Круг. Альманах артели писателей, книга 4

Издательство Круг — артель писателей, организовавшаяся в Москве в 1922 г. В артели принимали участие почти исключительно «попутчики»: Всеволод Иванов, Л. Сейфуллина, Б. Пастернак, А. Аросев и др., а также (по меркам тех лет) явно буржуазные писатели: Е. Замятин, Б. Пильняк, И. Эренбург. Артелью было организовано издательство с одноименным названием, занявшееся выпуском литературно-художественной русской и переводной литературы.


Баламут

«Баламут» — повесть об озорном колхозном парне Олеге Плугареве, обретшем свою первую и настоящую любовь, в другой повести «Дашура» — писатель рисует трудную судьбу молодой женщины-волжанки.

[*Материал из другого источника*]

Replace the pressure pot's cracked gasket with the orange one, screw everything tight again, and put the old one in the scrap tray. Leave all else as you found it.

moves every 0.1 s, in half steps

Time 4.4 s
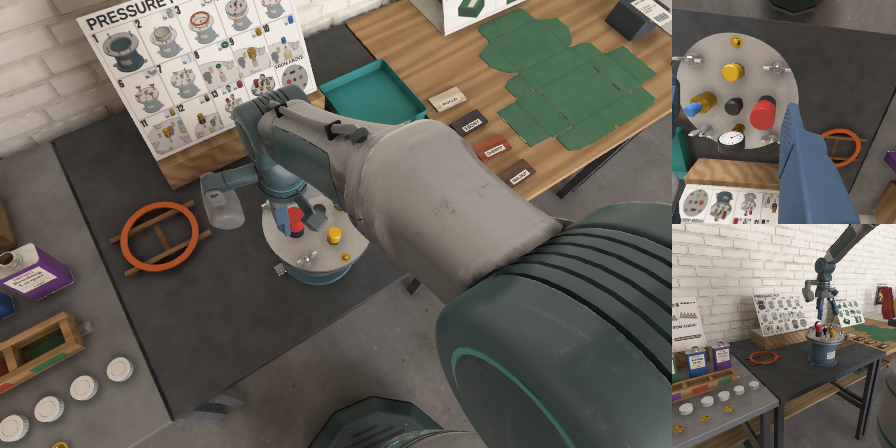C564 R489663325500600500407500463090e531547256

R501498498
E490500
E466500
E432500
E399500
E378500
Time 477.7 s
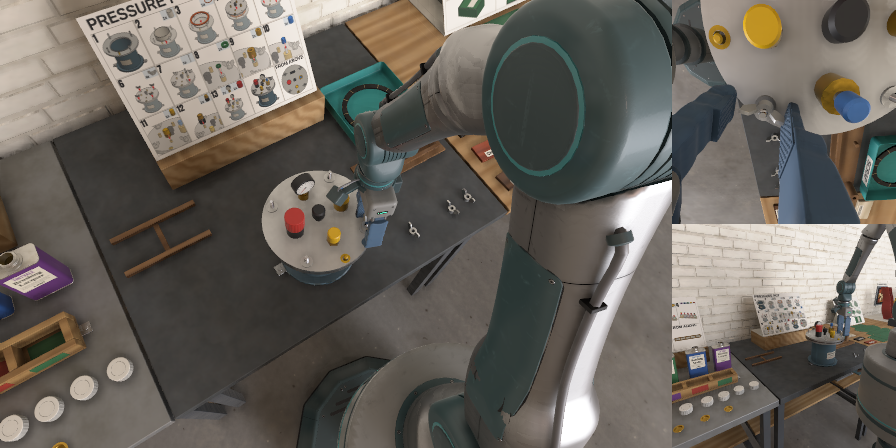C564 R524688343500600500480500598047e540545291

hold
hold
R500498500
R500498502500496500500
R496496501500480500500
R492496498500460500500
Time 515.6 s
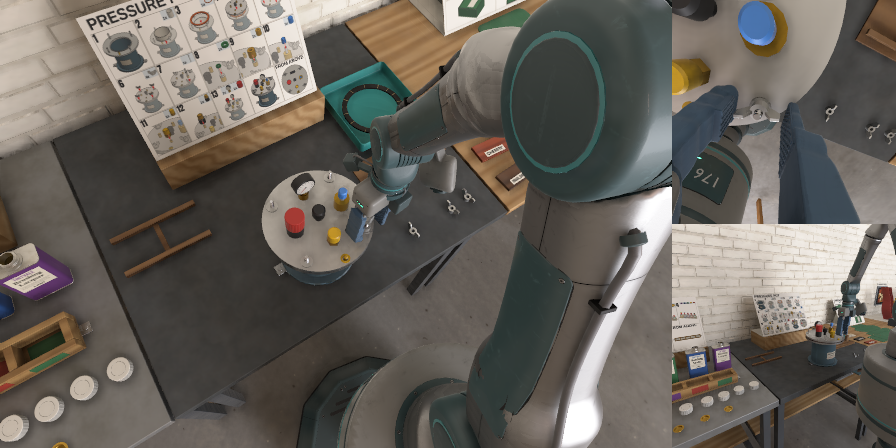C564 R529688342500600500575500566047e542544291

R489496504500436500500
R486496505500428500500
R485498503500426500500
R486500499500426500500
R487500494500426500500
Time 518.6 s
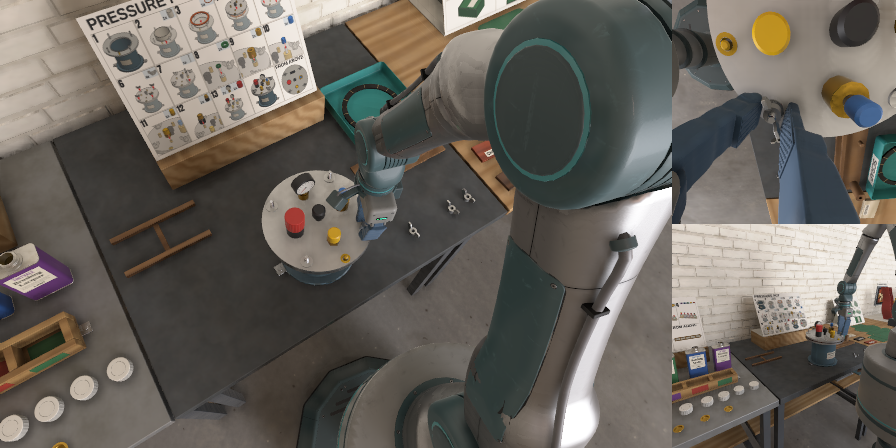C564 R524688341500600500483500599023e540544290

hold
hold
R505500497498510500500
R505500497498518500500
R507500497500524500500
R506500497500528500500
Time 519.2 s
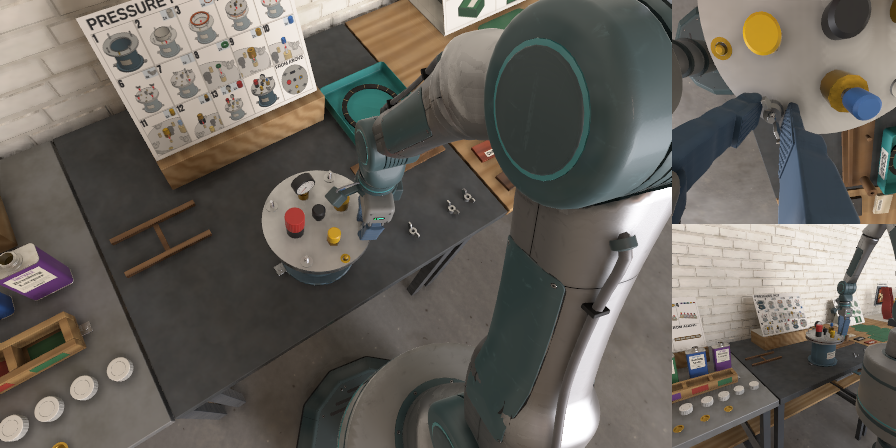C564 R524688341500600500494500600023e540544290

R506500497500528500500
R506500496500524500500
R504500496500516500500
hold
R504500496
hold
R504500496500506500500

Рассказы В. Баныкина полны любви к родной природе России и веры в счастливое будущее человека, преобразующего мир.


Снегири горят на снегу

Далеко, в больших снегах, затерялась сибирская деревня. Почти одновременно приезжают туда молодая учительница Катя Холшевникова с мужем-агрономом и художник Андрей Уфимцев. Художник, воспитанный деревней, и городская женщина, впервые столкнувшаяся с ее традициями и бытом, по-разному и видят и оценивают людей. О жизни в сегодняшней деревне, о современной интеллигенции, ее поисках, раздумьях, о нравственной высоте чувств и рассказывает новая повесть В. Коньякова «Снегири горят на снегу». Повесть «Не прячьте скрипки в футлярах» знакомит читателя с судьбой подростка, чья юность совпала с тягчайшим испытанием нашей страны: шла Великая Отечественная война Здание сибирской школы, переоборудованное в завод, тяжелый труд, недоедание, дома — холод и эвакуированные… Но повесть написана так, что все обстоятельства в ней, как ни важны они, — это фон, на котором показана по-настоящему благородная натура русского человека.


Полынья

Андрей Блинов — автор романа «Счастья не ищут в одиночку», повестей «Андриана», «Кровинка», «В лесу на узкой тропке» и других. В новом романе «Полынья» он рисует своих героев как бы изнутри, психологически глубоко и точно. Инженер Егор Канунников, рабочие Иван Летов и Эдгар Фофанов, молодой врач Нина Астафьева — это люди талантливые, обладающие цельными характерами и большой нравственной силой. Они идут нетореной дорогой и открывают новое, небывалое.


Не лги себе

Лариса Федорова — писательница лирического склада. О чем бы ни шла речь в ее произведениях: о горькой неразделенной любви («Не лги себе»), о любви счастливой, но короткой («Катя Уржумова»), о крушении семьи («Иван да Марья»), в центре этих произведений стоят люди, жадные к жизни, к труду, к добру, непримиримые ко всему мещанскому, тусклому. Лариса Федорова родилась в Тюмени. В 1950 году окончила Литературный институт имени Горького. Несколько лет работала разъездным корреспондентом журналов «Крокодил», «Смена», «Советская женщина».